Utah Judge Sets Execution Date for Man with Severe Dementia

By Vanguard Staff

SALT LAKE CITY, UT – A Utah judge has issued an execution warrant for Ralph Menzies, a 67-year-old man with advanced vascular dementia who now uses a wheelchair, requires continuous oxygen, and is unable to articulate why he is being executed.

The warrant, signed July 9 by Salt Lake County District Court Judge Matthew Bates, sets Menzies’s execution date for September 5, 2025, even as his legal team pursues ongoing appeals and a new petition asserting his further cognitive decline since a prior competency ruling.

Menzies’s attorney, Lindsey Layer, emphasized that the warrant does not change the medical reality of her client’s condition. “Ralph Menzies is a severely brain-damaged man with worsening dementia,” she said in a public statement. “He is dependent on oxygen, unable to walk without assistance, and exhibits the unmistakable signs of dementia familiar to anyone who has cared for a loved one with this devastating disease.”

A second competency petition filed July 7 outlines new expert evaluations that find Menzies no longer understands even the basic reasons for his execution. The petition, supported by detailed medical documentation, asserts that Menzies’s dementia has advanced to the point that he lacks both a rational understanding of his punishment under U.S. Supreme Court precedent and basic awareness under Utah law.

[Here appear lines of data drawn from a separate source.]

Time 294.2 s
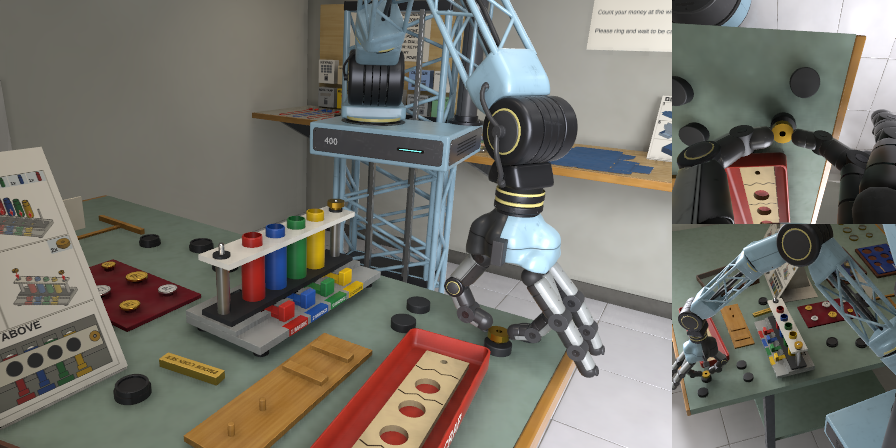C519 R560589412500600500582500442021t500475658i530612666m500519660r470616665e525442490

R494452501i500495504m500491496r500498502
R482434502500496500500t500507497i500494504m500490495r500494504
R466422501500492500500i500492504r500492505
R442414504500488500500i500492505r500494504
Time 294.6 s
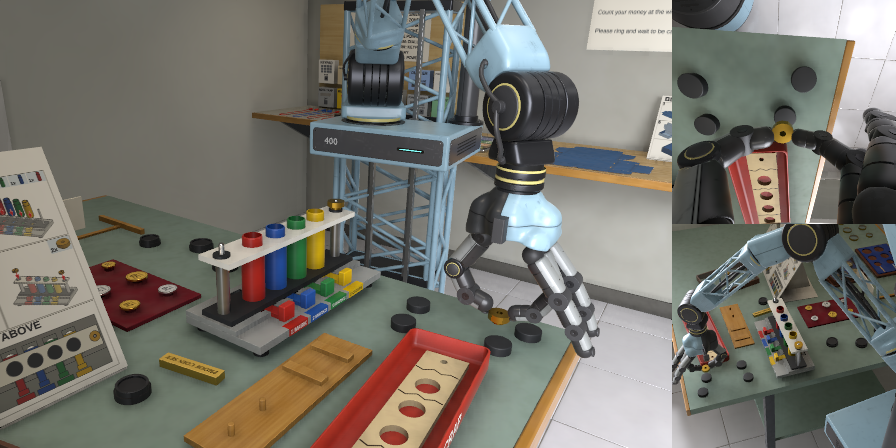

The experts’ findings are based on recent examinations conducted in June 2025. Neurologist Dr. Thomas Hyde and neuropsychologist Dr. Lynette Abrams-Silva both concluded that Menzies no longer demonstrates awareness of why he is to be executed or even that his sentence is connected to the murder conviction that sent him to death row. In prior evaluations, Menzies was at least able to recite that he had been sentenced for the killing of Maurine Hunsaker in 1986. He now simply says, “They want to,” or “They tell me bye-bye,” when asked why he is facing execution.

These observations reflect a steep decline in both physical and mental functioning. Since the last evidentiary hearing in May 2025, Menzies has suffered a severe hypoxic event, with blood oxygen levels dropping below 85%, a level known to cause significant neurological damage. Prison health staff now require him to use an oxygen tank full-time and have assigned a medical aide under the Americans with Disabilities Act because he can no longer dress himself, retrieve meals, or clean his cell.

Medical records from early 2025 document a pattern of worsening shortness of breath, debilitating fatigue, and balance issues. By mid-spring, Menzies was frequently too weak to get out of bed, and could no longer manage daily activities without assistance. Physical therapists noted his increasing confusion and inability to explain what medical care he was receiving, including whether he had access to his oxygen tank.

Experts for both the defense and the state have acknowledged that Menzies suffers from a progressive, degenerative brain condition. Vascular dementia, caused by reduced blood flow to the brain, worsens over time and can be accelerated by conditions such as uncontrolled hypertension and oxygen deprivation—both of which Menzies has experienced in recent months.

Beyond his present-day incompetence, Menzies’s case is riddled with long-standing legal and procedural problems. He was convicted based on jailhouse informant testimony that has since been recanted, and eyewitness identifications that were manipulated through suggestive police lineups. The informant, whose statements helped secure Menzies’s death sentence, admitted years later that he lied in hopes of a lighter sentence for his own charges.

Menzies’s trial attorneys failed to investigate or present critical mitigating evidence, including the extensive physical and sexual abuse he endured during childhood. Post-conviction lawyers also failed to conduct meaningful reviews, prompting the Utah Supreme Court to return the case for a second round of post-conviction proceedings. Still, no substantial new evidence was presented because the replacement attorneys likewise failed to do the necessary work.

Further complicating matters, there is no reliable record of the trial proceedings. The original court reporter was unlicensed and did not produce a verbatim transcript. Instead, she handed her shorthand notes to a note reader, who combined them with unrelated police reports and the judge’s own notes to fabricate a trial transcript. Key portions of this “transcript” were invented or pulled from inadmissible documents, making it impossible to fully review or challenge the conduct of the trial.

Even the sentencing judge has since acknowledged that the death sentence should not stand. In a 2010 affidavit, he admitted misapplying Utah’s aggravating factors and failing to properly weigh unrebutted evidence of mental illness. He concluded that life imprisonment would have been the appropriate sentence. Yet the Utah Supreme Court and federal courts declined to reverse the sentence.

Menzies has spent nearly four decades in prison without a single act of violence. Once housed in solitary confinement, he is now in a general population pod and considered a model prisoner. He poses no danger to others.

His attorneys are now asking the court to reevaluate his competency based on new evidence. Under Utah law, if a prisoner is unaware of either the punishment or the reason for it due to a mental condition, the execution cannot proceed. A new hearing, if granted, would likely center on whether Menzies’s rapidly advancing dementia now places him squarely within that statutory definition.